確かに王族の中で一人だけ黒目黒髪のブレイクはかなり目立つ。そもそも黒目黒髪自体が非常に珍しい。
「あ!?」
アリシアは実証実験の時にブレイクを悪しざまに貶していた老人を思い出した。
「何かあった?」
ブレイクに尋ねられても、まさか正直に言えるはずがない。
「なんでもありません!」
誤魔化そうとしたが、ブレイクはじっとアリシアの目をみつめる。
「何か心当たりがあるんだろう? 隠しても無駄だよ? 僕の悪口を聞いたんだね? なんて言っていた?」
仕方なく、アリシアは正直に告白した。
「先祖返りね……」
ブレイクが呟くとジョシュアが驚いた顔をした。
「殿下!? 殿下も先祖返りなんですか?!」
アリシアがおずおずと尋ねる。
「あの、言いにくかったら答える必要はありませんが……その先祖返りと言うのはどのようなものなんでしょうか?」
ブレイクが苦笑いの表情を浮かべた。
「先祖返りね……世間的には忌まわしい印象があるだろうね。呪いの子と言われることもある」
平坦な口調で答えるブレイク。
「でも、僕の両親は気にしていない。兄弟も妹も気にしていない。だから、僕も気にしない。誰に恥じることはないと思っている。ただ、僕の場合、過去の王家の恥部を晒すことになるから公にしてはいないんだ。でも、年取った貴族の中には知っている者もいる。僕が王太子でなくて良かったよ。僕が国王になると言ったら、そういう老人たちはこぞって僕を排斥しようとしただろうからね」
その言葉をジョシュアは唇を噛んで聞いている。
「ジョシュア、アリシアは分かってくれる。それに、先日ギャレット侯爵が君も先祖返りだとアリシアの前で話してしまった。……聞いていただろう? アリシア?」
「は、はい」
正直に答えただけなのに悪いことをしてしまった気になるのは、ジョシュアの顔が辛そうに歪んだからだ。

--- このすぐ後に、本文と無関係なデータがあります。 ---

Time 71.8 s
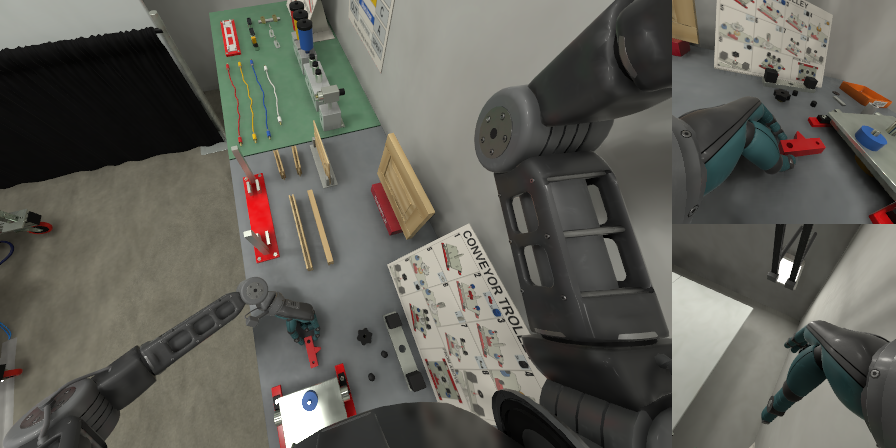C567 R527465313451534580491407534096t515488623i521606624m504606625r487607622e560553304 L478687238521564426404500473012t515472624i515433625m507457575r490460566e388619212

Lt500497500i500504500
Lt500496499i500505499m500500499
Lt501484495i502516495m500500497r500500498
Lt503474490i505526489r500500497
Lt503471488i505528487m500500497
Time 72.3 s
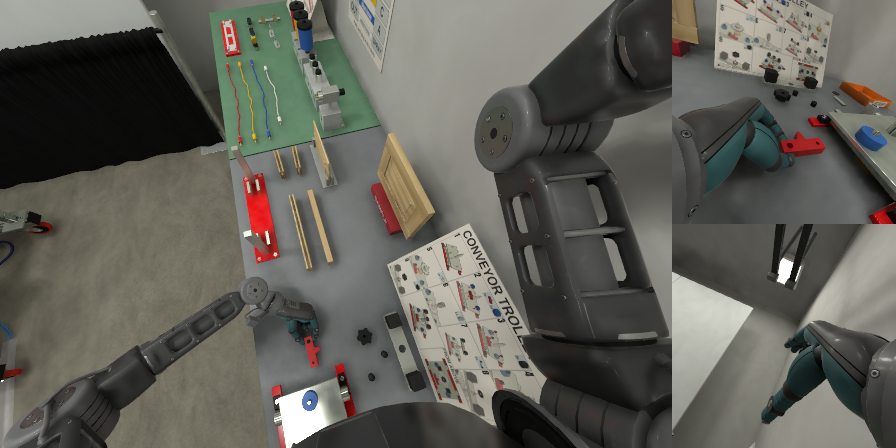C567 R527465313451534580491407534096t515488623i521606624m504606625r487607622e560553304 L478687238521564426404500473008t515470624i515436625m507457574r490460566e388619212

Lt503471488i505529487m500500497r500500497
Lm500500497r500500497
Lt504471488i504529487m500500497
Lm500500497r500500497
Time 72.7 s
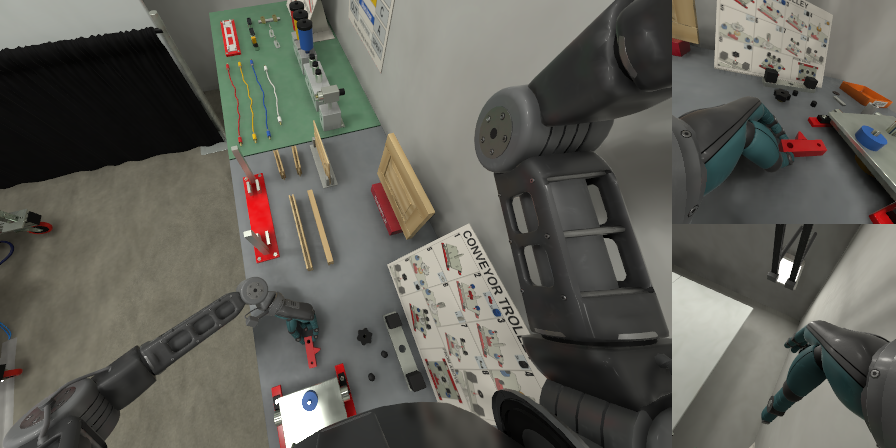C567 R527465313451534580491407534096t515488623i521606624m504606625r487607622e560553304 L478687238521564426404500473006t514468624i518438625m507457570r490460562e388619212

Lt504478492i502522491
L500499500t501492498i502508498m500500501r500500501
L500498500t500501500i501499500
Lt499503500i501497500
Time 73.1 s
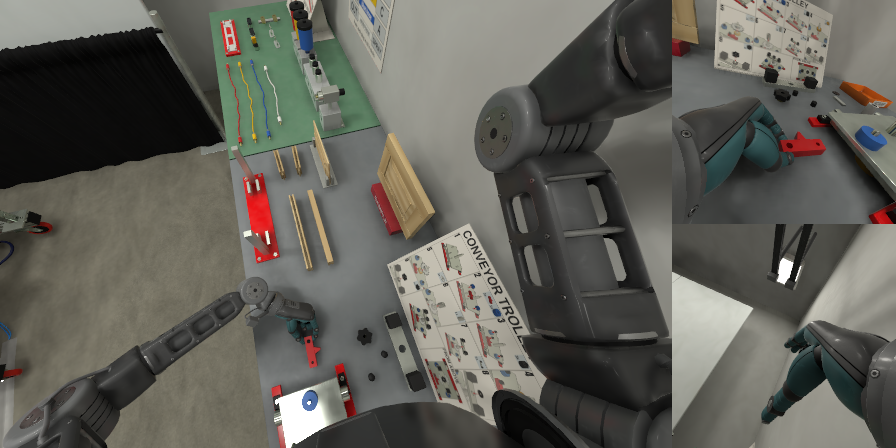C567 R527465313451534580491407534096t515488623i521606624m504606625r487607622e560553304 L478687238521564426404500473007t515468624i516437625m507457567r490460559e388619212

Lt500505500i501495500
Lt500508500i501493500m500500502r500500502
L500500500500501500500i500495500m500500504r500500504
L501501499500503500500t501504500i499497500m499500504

「で、でも、ジョシュア様が話したくないことは聞くつもりはありません! 私は何を聞いても、何も聞かなくても気持ちは変わらないと自信を持って言えます。ですから、ジョシュア様、私は何も知らなくて結構です!」
アリシアの言葉にジョシュアの紅い瞳が潤んだ。
「あ、ありがとう……アリシア。今はごめん……いつかちゃんと話すから」
「ジョシュア、君が羨ましいよ。アリシアは素晴らしい女性だ」
「当然です!!! あ、でも、絶対に渡しませんよ!!!」
ジョシュアが胸を張るのをみて、ブレイクが爆笑した。
「すぐに元気になったな。まぁいい。僕の話は、僕個人としては誰に話しても構わないと思っている。でも、さっきも言った通り、王家の恥部に触れることなんだ。だから、誰にも言わないでもらえるかい?」
「もちろんです!」
「誰にも話すつもりはない」
アリシアとジョシュアは力強く頷いた。